La storia dei coltelli SOG inizia in Vietnam, dove i membri di un’ unità speciale americana porta nella giungla un coltello da combattimento. Questa unità speciale è conosciuta come MACV-SOG  (Military Assistance Command, Vietnam – Studies and Observations Group)  e la sua esistenza era una volta, del tutto negata dal governo degli Stati Uniti.

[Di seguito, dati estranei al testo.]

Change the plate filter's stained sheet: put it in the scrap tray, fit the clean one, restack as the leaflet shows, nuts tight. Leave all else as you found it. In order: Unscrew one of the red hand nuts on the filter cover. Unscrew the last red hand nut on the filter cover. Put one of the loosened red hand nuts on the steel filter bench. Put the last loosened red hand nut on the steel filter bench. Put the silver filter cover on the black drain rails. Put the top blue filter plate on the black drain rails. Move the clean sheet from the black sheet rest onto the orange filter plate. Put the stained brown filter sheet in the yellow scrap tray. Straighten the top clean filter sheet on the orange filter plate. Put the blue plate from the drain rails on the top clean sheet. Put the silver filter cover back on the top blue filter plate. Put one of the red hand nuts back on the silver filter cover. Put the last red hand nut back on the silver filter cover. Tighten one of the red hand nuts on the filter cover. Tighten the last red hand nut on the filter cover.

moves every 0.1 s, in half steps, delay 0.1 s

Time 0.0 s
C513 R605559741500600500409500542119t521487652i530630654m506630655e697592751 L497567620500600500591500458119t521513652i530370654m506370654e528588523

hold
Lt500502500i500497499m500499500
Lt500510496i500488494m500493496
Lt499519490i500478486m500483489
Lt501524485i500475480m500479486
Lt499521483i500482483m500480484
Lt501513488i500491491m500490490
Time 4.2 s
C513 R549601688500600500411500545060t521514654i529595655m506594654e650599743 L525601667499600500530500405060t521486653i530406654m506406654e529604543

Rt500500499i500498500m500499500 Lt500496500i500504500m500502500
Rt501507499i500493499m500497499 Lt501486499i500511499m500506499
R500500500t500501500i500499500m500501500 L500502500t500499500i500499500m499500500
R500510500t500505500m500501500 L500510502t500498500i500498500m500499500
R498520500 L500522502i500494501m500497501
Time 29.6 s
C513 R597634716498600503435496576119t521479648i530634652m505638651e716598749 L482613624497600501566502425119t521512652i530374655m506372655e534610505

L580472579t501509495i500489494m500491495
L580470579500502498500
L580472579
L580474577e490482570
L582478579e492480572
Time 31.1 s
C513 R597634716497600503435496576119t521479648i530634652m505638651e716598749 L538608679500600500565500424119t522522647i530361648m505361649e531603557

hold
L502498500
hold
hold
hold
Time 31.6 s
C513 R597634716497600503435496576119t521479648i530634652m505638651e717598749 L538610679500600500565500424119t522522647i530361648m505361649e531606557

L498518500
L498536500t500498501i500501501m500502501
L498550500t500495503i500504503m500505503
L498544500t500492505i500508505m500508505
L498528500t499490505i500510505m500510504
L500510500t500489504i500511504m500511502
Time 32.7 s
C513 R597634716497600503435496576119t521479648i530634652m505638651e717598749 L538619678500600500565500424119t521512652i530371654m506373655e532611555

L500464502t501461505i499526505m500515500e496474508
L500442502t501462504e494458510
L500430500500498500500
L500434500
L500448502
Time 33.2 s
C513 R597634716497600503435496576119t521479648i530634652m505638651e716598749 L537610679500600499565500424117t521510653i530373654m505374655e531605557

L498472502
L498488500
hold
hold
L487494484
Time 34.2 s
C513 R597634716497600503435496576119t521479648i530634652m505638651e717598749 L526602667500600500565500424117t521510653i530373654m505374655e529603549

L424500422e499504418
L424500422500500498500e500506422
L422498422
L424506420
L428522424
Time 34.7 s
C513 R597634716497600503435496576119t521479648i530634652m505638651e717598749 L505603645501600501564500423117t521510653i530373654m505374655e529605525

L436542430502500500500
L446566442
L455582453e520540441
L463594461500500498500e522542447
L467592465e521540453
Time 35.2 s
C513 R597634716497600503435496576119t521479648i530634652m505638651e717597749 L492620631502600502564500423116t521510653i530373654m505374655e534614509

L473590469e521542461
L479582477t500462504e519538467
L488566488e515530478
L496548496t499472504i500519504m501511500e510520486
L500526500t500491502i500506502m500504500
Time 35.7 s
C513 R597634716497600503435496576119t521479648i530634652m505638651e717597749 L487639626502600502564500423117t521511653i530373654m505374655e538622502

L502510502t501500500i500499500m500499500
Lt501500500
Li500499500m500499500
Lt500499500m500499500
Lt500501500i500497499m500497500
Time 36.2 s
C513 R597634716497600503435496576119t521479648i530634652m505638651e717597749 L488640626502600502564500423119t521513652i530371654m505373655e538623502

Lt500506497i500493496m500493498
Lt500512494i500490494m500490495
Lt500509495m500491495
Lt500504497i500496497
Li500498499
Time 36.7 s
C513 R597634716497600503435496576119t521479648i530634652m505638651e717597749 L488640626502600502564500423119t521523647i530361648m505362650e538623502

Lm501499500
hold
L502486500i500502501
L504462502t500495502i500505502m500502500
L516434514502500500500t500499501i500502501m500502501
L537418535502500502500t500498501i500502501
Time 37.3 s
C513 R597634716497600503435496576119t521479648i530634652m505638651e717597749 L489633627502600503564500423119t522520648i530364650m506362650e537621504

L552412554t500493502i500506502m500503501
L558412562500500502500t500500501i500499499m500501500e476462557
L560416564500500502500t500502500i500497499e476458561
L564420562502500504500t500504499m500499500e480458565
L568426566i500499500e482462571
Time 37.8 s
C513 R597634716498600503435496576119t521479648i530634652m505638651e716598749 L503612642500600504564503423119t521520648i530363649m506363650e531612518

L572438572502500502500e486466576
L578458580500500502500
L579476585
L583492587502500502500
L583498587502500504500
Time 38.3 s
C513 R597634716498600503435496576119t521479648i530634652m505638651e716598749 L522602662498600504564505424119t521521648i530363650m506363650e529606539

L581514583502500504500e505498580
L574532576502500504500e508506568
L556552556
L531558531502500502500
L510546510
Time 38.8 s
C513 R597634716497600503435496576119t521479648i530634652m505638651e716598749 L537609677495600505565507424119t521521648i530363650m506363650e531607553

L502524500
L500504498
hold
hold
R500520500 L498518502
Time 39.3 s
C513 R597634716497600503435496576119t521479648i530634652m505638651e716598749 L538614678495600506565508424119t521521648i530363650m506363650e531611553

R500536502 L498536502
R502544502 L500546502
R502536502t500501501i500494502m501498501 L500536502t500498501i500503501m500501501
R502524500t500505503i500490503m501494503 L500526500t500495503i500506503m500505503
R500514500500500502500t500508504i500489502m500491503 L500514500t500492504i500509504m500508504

La SOG Aura Camp Knife  ha una lunghezza totale di 28 cm circa, la sola lama misura 15 cm circa ed è creata in acciaio inossidabile 7Cr13  temprato ad un Rockwell di 54-56, quindi, è un acciaio duro con una buona tenuta del filo della lama e resistenza alla corrosione. Di conseguenza, è perfetto come coltello militare.

 

 

Inoltre, questo coltello è dotato di una manico in nylon estremamente ergonomico ricoperto con gomma morbida Zytel che contiene un piccolo acciaino removibile all’interno di una cavità. Il coltello viene fornito con una  guaina in nylon con chiusura a velcro.

Secondo SOG, la lama del coltello Aura Camping  si basa sul coltello originale realizzato da Rezin Bowie per il fratello Jim che ha fatto il disegno originale. Divenne famoso, perché fu utilizzato per vincere una battaglia che ha avuto luogo sul fiume Mississippi vicino a Natchez, in Tennessee.

Il coltello è estremamente ben progettato per un uso militare e di sopravvivenza.

La cavità della lama crea un bordo molto tagliente ed il piccolo ricasso permette di affilare la lama per tutta la lunghezza, potendo fare leva senza preoccuparsi di tagliarsi le mani. Inoltre, il quillon integrato impedisce alle dita dell’utente di scivolare inavvertitamente in avanti sul bordo della lama.

Il manico in nylon rinforzato è stato modellato per essere aderente alla mano. Il morbido rivestimento in gomma Zytel dona al manico una presa ottima e molto confortevole.